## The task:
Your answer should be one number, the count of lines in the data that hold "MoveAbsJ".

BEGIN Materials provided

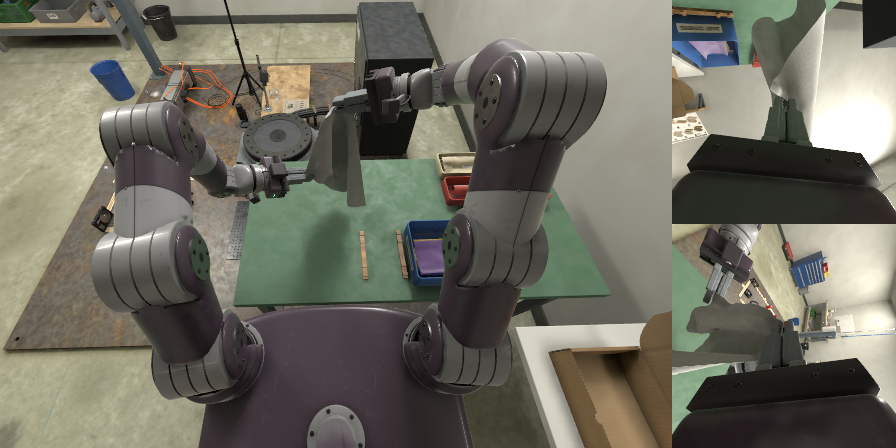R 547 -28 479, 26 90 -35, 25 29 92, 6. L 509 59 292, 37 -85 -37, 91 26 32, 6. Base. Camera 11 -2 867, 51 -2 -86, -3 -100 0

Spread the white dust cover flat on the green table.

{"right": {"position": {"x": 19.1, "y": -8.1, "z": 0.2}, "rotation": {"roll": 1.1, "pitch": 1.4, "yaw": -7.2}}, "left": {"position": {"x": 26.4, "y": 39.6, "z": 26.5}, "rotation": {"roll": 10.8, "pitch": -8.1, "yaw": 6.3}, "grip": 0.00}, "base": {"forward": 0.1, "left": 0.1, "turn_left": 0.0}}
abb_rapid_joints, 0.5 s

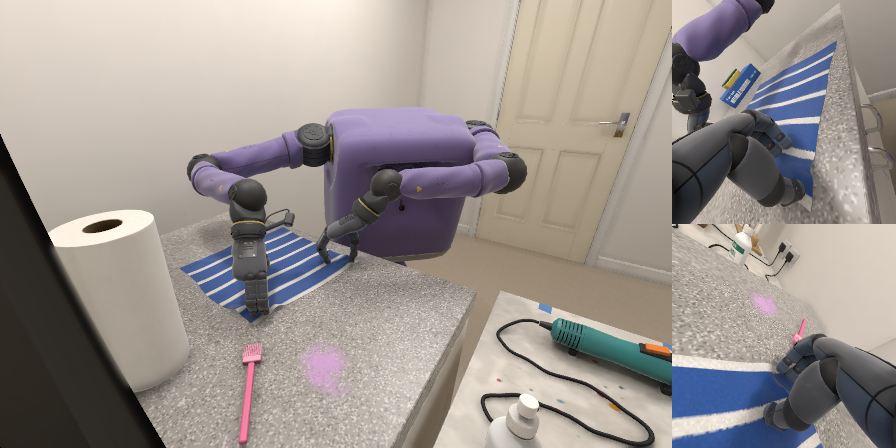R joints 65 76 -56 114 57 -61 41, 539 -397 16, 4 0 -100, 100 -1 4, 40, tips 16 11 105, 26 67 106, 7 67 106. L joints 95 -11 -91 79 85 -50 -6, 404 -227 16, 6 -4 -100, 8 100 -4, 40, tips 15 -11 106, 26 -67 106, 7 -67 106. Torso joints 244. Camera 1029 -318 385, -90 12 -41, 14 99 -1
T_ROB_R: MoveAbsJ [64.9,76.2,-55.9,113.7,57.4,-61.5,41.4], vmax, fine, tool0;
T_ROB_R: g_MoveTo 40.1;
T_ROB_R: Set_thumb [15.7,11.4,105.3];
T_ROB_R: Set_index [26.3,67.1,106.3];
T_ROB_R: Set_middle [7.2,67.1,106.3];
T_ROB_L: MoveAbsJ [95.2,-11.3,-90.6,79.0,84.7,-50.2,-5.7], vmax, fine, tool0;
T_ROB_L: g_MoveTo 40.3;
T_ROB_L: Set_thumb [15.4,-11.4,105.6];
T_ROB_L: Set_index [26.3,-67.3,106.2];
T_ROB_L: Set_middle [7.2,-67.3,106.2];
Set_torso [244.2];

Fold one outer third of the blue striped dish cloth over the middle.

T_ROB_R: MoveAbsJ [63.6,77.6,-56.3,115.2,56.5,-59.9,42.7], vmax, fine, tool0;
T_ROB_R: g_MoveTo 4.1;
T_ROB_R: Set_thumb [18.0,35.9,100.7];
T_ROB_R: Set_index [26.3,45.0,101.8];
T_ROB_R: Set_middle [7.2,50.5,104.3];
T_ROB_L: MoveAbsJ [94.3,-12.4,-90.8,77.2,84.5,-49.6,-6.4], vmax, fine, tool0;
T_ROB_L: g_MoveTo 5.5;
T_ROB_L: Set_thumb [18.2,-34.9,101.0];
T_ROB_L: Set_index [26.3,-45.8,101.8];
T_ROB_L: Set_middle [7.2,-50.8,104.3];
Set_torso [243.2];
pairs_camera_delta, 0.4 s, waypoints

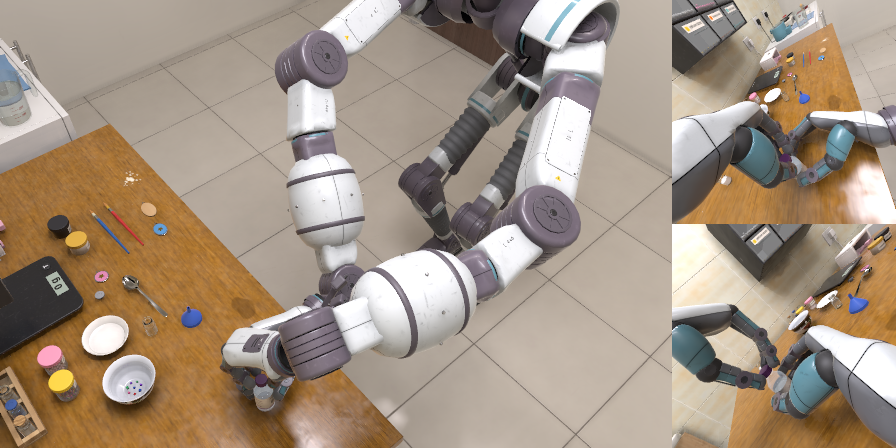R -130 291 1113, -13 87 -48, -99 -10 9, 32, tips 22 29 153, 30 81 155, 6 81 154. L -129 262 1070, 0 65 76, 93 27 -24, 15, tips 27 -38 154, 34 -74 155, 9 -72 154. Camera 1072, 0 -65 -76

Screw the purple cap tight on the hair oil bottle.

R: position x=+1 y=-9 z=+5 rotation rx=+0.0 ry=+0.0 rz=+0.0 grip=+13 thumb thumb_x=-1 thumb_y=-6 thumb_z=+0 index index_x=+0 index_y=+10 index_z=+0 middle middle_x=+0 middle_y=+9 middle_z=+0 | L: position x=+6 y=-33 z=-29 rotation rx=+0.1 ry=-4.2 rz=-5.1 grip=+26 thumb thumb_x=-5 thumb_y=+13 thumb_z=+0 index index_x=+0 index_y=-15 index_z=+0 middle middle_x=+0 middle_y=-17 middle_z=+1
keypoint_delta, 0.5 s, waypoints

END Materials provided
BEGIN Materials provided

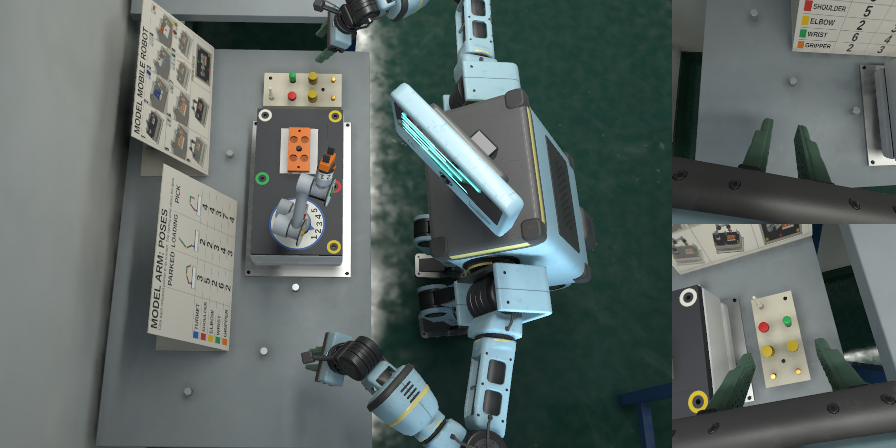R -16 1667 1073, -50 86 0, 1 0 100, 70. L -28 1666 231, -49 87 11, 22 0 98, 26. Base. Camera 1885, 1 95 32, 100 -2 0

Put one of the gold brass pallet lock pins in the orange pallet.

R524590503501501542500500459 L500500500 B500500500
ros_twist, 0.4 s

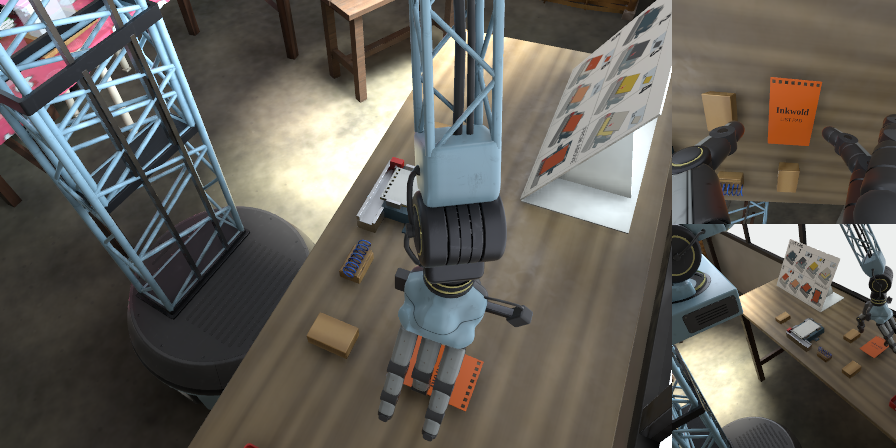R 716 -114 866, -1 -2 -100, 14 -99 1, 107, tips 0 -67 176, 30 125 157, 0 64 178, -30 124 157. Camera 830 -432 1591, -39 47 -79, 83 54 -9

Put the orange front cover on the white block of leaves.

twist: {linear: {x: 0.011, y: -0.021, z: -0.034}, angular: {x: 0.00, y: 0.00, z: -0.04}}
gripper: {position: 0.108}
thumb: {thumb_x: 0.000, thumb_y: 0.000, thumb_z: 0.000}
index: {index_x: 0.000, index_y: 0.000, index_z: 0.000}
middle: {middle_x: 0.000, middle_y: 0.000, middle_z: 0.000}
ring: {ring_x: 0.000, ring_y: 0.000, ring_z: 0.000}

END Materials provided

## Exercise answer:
4